Peu après la révolution d’octobre, quelques jeunes peintres se regroupent autour de la Section des arts plastiques (IZO), du Commissariat du peuple à l’instruction publique (Narkompros), dirigé par Anatoli Lounatcharski. Pour eux, la révolution signifie assurer le renouveau complet de toutes les assises de la vie, s’affranchir de tout ce qui est vétuste, dépassé, injuste. L’art, pensent-ils, est appelé à jouer un rôle essentiel dans ce processus purificateur. « Le grondement des canons d’octobre aidait à devenir novateur, écrivait en ces journées Malevitch. Nous sommes venus pour nettoyer la personnalité des accessoires académiques, cautériser dans le cerveau la moisissure du passé, et rétablir le temps, l’espace, la cadence et le rythme, le mouvement, les fondements du jour d’aujourd’hui[12]. »
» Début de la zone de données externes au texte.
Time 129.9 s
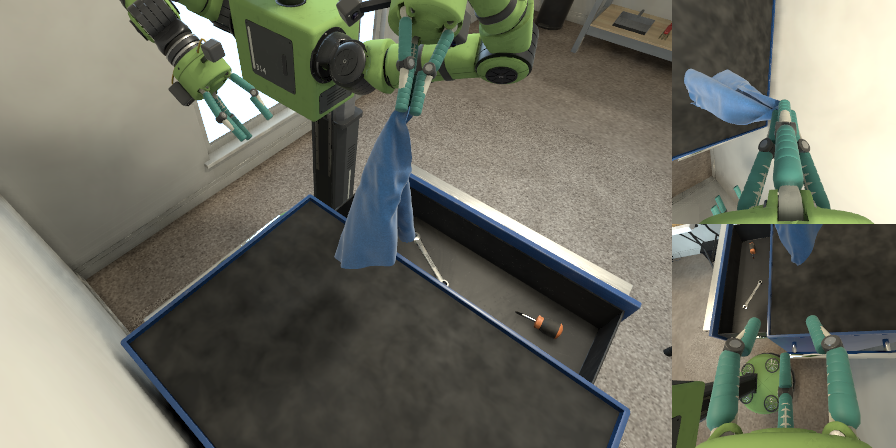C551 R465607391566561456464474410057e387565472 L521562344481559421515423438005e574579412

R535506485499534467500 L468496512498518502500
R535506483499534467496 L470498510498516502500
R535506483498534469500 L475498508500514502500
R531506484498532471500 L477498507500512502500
Les jeunes peintres voulaient démocratiser l’art, le faire descendre sur les places et dans les rues, en faire une force efficace dans la transformation révolutionnaire de la vie. « Que dans les rues et sur les places, de maison en maison scintillent de mille feux les tableaux (les couleurs), flattant, ennoblissant le regard (le goût) du passant[13] », écrivaient Vladimir Maïakovski, Vassili Kamenski et David Bourliouk. C’est à Moscou que fut entreprise la première tentative de « sortir » l’art dans la rue. Trois toiles de Bourliouk furent suspendues aux fenêtres de l’immeuble situé au coin de la rue Kouznetski Most et du passage Neglinny, le 15 mars 1918. Cet épisode fut interprété comme une nouvelle espièglerie de la part des futuristes, mais on y pressentait déjà le proche avenir. En 1918, le suprématisme quitta les ateliers des peintres et sortit pour la première fois dans les rues et sur les places de Petrograd, traduit de façon originale dans les panneaux décoratifs d’Ivan Pouni et de Xenia Bogouslavskaïa, de Vladimir Lebedev et de Vladimir Kozlinski, de Nathan Altman et de Pavel Mansourov. Le panneau de Kozlinski, destiné au pont Liteïny, se caractérise par des formes simples et lapidaires, une image riche de sens, sans traits fortuits ni secondaires. L’artiste sait bâtir l’image sur des rapports de couleurs peu nombreux, mais prononcés : le bleu profond de la Neva, les silhouettes foncées des navires de guerre, les drapeaux rouges de la manifestation qui défile sur le quai. Les aquarelles de Kozlinski ne sont pas seulement décoratives et gaies, mais se caractérisent aussi par une monumentalité authentique, quand avec un minimum de formes de couleurs, l’œuvre acquiert sa charge émotionnelle maximale.
Les esquisses de Pouni, Lebedev et Bogouslavskaïa reflètent des influences suprématistes très fortes. Mais, dans ces premières expériences, les peintres concevaient de façon quelque peu « simpliste » les principes suprématistes, ne voyant là qu’un nouveau procédé d’organisation du plan, du point de vue décoratif et de la couleur. Ils ne saisirent pas le sens intime de ce courant, ses racines philosophiques.